These concerns are worth considering, particularly for agencies with access to multiple client accounts. The read-only nature of the current release mitigates some risks, but teams should still be cautious about which AI applications have access to your MCP server, how authentication credentials are stored and protected, whether sensitive client data could be exposed through natural language queries, and the potential for prompt injection attacks.
What's Next for Google Ads MCP
According to Search Engine Land, future iterations could expand beyond read-only functionality, potentially enabling AI-driven optimisation or campaign management directly through MCP integrations.
Imagine being able to say "Increase budget on campaign X by 20%" or "Pause all keywords with quality score below 4"—all through natural language, with the AI understanding context and executing changes safely.
The current implementation is clearly a foundation. Google has signalled that this solution is experimental and unsupported, which suggests they're testing the waters before committing to full production support.
Getting Started Checklist
If you're ready to experiment with the Google Ads MCP server, here's a focused checklist:
Apply for a Google Ads developer token through your Google Ads account (this can take several days for approval)

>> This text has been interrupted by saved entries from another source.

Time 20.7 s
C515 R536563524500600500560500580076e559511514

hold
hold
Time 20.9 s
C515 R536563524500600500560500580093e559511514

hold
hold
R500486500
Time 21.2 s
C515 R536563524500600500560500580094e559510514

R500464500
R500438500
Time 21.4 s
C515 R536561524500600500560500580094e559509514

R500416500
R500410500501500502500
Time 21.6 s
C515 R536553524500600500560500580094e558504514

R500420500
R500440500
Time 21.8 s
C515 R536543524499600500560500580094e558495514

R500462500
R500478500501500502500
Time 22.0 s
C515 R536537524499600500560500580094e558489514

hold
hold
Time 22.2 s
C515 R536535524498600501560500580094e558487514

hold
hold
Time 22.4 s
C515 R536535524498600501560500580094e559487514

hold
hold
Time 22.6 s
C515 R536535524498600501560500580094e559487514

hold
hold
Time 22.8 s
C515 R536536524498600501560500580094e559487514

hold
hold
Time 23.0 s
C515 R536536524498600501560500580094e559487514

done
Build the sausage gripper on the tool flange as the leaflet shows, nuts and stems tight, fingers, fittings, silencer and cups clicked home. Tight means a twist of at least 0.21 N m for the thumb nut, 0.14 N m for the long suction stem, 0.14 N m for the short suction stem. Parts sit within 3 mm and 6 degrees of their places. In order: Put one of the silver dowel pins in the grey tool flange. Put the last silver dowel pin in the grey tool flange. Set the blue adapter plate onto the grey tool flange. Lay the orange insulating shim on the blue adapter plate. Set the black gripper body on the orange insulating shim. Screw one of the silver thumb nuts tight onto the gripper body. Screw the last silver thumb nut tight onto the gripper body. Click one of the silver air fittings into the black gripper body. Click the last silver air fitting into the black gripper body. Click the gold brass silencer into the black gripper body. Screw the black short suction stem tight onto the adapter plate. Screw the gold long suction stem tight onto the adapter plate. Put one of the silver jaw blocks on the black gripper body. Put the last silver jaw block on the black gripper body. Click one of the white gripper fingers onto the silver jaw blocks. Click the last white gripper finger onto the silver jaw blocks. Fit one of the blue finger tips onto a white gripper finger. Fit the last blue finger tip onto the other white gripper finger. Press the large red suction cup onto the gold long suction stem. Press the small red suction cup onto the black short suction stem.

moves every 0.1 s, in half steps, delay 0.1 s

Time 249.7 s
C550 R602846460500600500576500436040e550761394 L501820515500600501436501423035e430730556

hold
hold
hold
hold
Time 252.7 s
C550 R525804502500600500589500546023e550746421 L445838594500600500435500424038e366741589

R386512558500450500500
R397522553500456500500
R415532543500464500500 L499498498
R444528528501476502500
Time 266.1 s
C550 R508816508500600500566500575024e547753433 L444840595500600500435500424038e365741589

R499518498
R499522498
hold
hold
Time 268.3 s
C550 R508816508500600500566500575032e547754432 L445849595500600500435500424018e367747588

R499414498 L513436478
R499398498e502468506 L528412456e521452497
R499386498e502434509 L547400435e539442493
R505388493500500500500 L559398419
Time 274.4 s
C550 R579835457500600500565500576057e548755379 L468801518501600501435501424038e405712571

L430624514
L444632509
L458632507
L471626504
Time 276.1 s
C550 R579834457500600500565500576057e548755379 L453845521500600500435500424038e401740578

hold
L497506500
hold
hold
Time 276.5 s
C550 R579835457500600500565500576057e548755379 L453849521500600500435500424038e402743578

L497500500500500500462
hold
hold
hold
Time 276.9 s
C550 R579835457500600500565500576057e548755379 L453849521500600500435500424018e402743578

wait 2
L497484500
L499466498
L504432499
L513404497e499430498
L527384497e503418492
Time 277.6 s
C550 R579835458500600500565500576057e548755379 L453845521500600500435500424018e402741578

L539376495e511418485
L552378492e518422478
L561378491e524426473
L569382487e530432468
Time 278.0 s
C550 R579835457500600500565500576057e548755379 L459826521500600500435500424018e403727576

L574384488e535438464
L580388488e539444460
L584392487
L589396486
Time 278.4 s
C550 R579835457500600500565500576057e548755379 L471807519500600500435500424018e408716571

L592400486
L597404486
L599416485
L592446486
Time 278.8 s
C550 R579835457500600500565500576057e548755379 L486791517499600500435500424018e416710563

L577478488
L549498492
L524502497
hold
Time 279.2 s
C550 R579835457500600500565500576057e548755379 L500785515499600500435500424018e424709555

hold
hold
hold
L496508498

Set up OAuth credentials in Google Cloud Console with the appropriate scopes
Install Python 3.12 and choose your dependency manager (pipx or uv)
Configure your google-ads.yaml file with credentials or set up Application Default Credentials
Install an MCP-compatible client such as Claude Desktop or Gemini CLI
Update your MCP client configuration to include the Google Ads server with proper environment variables
Test the connection by asking for accessible accounts
Should Your Team Adopt MCP?
The honest answer is: it depends on your technical comfort level and use cases.
If your team frequently needs ad-hoc reporting from Google Ads, is comfortable with basic technical setup, and wants to experiment with AI-assisted workflows, the MCP server is worth exploring. The read-only nature makes it relatively low-risk to test.
However, if you're expecting a plug-and-play solution without any configuration, or if your team isn't already working with AI assistants like Claude or ChatGPT, the setup overhead might not justify the benefits yet.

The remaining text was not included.